The importance of having a healthy relationship with yourself and quality of life

Quality of relationship with yourself and quality of your life

Because of unprecedented crisis in the middle-class sect of the population due to massive job-loss, strained-relationships, erosion of savings and future-kitty, loss of business, concerns about the future of self and our children etc.
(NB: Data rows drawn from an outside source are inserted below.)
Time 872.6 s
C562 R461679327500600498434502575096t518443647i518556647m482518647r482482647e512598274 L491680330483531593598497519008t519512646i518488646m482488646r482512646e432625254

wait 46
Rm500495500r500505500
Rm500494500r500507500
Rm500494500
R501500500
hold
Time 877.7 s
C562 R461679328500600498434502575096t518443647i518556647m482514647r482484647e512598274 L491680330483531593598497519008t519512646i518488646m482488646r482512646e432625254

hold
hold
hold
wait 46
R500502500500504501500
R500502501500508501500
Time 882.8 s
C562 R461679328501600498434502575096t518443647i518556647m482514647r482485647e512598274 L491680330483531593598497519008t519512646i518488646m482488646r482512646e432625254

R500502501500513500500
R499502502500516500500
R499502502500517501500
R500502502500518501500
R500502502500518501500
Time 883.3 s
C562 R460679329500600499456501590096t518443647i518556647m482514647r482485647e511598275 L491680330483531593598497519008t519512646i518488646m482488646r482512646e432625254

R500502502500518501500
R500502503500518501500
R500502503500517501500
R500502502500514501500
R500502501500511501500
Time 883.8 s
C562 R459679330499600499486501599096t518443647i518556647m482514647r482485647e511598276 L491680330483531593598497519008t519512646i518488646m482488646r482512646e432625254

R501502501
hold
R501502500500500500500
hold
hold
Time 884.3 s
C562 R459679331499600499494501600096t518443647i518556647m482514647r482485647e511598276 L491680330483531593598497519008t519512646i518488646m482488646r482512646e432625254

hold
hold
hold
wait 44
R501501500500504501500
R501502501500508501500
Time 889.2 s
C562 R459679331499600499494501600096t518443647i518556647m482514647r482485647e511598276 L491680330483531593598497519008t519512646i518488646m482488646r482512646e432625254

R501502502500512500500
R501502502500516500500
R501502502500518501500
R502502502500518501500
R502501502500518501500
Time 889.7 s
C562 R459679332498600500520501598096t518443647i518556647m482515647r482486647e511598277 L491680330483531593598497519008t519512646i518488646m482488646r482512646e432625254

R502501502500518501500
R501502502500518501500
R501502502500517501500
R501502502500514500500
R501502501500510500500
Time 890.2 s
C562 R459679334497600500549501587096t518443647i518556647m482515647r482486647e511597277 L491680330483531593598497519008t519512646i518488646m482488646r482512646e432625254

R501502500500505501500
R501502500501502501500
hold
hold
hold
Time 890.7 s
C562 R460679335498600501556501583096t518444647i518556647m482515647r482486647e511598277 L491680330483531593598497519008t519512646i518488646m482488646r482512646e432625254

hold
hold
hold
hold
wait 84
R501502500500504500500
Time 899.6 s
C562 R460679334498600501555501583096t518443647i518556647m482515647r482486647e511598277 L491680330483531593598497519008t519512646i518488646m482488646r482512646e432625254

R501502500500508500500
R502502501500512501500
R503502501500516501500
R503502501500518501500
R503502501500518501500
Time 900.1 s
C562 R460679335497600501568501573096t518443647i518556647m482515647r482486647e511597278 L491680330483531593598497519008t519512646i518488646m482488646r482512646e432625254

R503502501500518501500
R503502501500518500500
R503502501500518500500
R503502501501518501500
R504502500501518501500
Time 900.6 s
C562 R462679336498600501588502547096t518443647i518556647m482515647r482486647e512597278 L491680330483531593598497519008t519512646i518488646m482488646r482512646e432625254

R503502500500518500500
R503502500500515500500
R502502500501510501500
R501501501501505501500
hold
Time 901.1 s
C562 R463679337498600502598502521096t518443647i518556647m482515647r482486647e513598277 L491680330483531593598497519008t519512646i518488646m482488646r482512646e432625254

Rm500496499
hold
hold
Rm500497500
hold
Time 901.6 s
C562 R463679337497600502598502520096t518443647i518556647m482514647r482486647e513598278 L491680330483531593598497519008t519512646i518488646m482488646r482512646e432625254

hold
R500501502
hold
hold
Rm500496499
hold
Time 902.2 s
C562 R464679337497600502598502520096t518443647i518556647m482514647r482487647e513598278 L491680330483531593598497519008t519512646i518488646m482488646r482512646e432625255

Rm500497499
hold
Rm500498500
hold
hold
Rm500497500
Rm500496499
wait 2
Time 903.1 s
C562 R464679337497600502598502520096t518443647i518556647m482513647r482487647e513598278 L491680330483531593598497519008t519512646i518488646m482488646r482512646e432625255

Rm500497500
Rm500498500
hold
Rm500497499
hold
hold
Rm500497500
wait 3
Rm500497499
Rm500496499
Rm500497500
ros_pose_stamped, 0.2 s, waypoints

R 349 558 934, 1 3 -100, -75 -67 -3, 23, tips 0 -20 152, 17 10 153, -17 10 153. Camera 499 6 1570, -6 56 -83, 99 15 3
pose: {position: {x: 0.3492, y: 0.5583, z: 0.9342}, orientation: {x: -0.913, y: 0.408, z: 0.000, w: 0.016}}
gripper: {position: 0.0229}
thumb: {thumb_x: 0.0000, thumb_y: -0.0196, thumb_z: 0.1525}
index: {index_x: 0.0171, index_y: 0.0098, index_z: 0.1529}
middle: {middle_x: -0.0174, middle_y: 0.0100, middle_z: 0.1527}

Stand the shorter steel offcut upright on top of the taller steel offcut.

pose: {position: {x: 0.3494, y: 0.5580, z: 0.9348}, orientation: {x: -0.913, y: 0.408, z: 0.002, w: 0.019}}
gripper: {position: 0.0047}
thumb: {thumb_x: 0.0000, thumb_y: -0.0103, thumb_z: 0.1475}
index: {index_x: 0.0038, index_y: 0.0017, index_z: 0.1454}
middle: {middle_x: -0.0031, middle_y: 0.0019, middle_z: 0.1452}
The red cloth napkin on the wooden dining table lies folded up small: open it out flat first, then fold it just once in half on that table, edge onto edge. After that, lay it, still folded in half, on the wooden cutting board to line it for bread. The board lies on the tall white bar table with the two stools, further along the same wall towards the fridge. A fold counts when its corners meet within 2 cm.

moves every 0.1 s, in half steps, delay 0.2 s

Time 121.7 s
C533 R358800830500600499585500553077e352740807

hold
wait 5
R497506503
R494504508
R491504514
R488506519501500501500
Etc.

In this world of AFTER-CORONA[AC] when we are living still-being-conditioned in the emotional, physical, mental and social mind-frame of BEFORE-CORONA[BC]- the need to have the very best relationship with self-have become absolutely mandatory.

Now the following 6 military terms have once again become more important along with the existing VUCA [volatile, uncertain, complex and ambiguous — that existed even in before-corona world]

1. BOHICA (bend over, here it comes again)

2. FUBAR (f**ked/fouled up beyond all recognition or any repair/all reason) or fucked up by the assholes in the rear[rear meaning the top-leadership]

3. FUBU (f**ked /fouled up beyond all understanding)

4. SNAFU situation normal — all f**ked up

5. SUSFU — situation unchanged — still f**ked up)

6. TARFU (totally and royally f**ked up or things are really f**ked up)

9 Reasons why Our having great relationship with ourselves is most important

1. Our quality and closeness of our relationship with our most near and dear ones

2. Our success

3. Our happiness

4. Our peacefulness and calmness

5. Our having less baggage

6. Our living a fulfilled-life

7. Our living our life to the fullest

8. Our appreciating and recognizing the blessings that we have

9. Our encashing all the opportunities we get in every respect and every aspect of our life

In this article we will learn

- Why self-love and having a healthy-relationship is the most important self-care we can practice

- 9 reasons why having a healthy relationship with yourself is mandatory

- 71 tips on How to build wonderful intimate relationship with your own-self

- One real-life example — when we don’t love, respect, accept ourselves — how we sabotage our happiness as well as ruin others

The relationship we have with us sets the tone for every important relationship that we have with others as well as our successes, our growth and our happiness.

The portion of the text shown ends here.